Naar de inhoud

Winstsplitsing bij fiscale eenheid vennootschapsbelasting

Onlangs heeft de Hoge Raad een interessant arrest gewezen over de verrekening van vóór de voeging van een fiscale eenheid geleden verliezen. Hieruit blijkt dat doel en strekking van de wet kunnen meebrengen dat de winstsplitsingsregels van toepassing zijn, ook al valt de situatie niet onder de letterlijke tekst van de wet.

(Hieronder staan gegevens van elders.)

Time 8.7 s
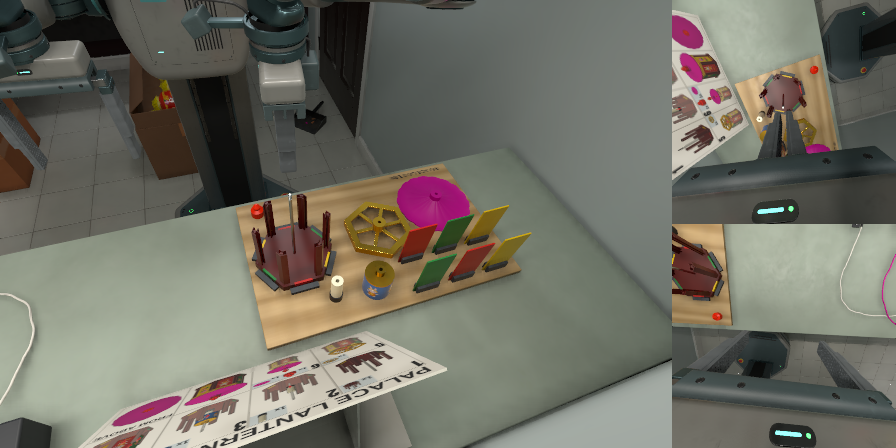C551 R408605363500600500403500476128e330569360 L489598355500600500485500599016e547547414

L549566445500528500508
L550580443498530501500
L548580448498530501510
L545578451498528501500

Verliesverrekening fiscale eenheid

Als vennootschappen in een fiscale eenheid worden gevoegd, worden de resultaten van deze vennootschappen voor de belastingheffing samengeteld. Verliezen van een van de gevoegde vennootschappen kunnen bij het bepalen van het resultaat van de fiscale eenheid (horizontaal) worden verrekend met winsten van een andere gevoegde vennootschap. Leidt het gezamenlijke resultaat van de fiscale eenheid tot een verlies, dan kan dit verlies worden verrekend met winsten van de fiscale eenheid in het voorafgaande jaar en/of de volgende negen jaren.

Winstsplitsing

De wetgever wilde echter de verrekening van verliezen niet zover laten gaan dat door het aangaan van een fiscale eenheid ruimere mogelijkheden tot (verticale) verliesverrekening ontstaan dan zonder fiscale eenheid het geval zou zijn. Hiertoe heeft de wetgever winstsplitsing voorgeschreven: de resultaten van de gevoegde vennootschappen moeten worden berekend ‘als ware de vennootschap zelfstandig belastingplichtig’ (art. 15ae t/m 15ah wet vpb 1969) .

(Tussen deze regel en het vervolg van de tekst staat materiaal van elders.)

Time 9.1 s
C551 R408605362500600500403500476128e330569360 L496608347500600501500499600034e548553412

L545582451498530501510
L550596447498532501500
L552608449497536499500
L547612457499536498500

Verrekening voorvoegingsverliezen

Dochter-bv heeft bij de verkoop van een pand een herinvesteringsreserve (HIR) gevormd. Vervolgens koopt moeder-bv alle aandelen in dochter-bv, waarna een fiscale eenheid Vpb wordt aangegaan. Moeder-bv beschikt op dat moment over compensabele verliezen (voorvoegingsverliezen). Moeder-bv koopt daarna een pand en brengt de HIR in mindering op de aanschaffingskosten.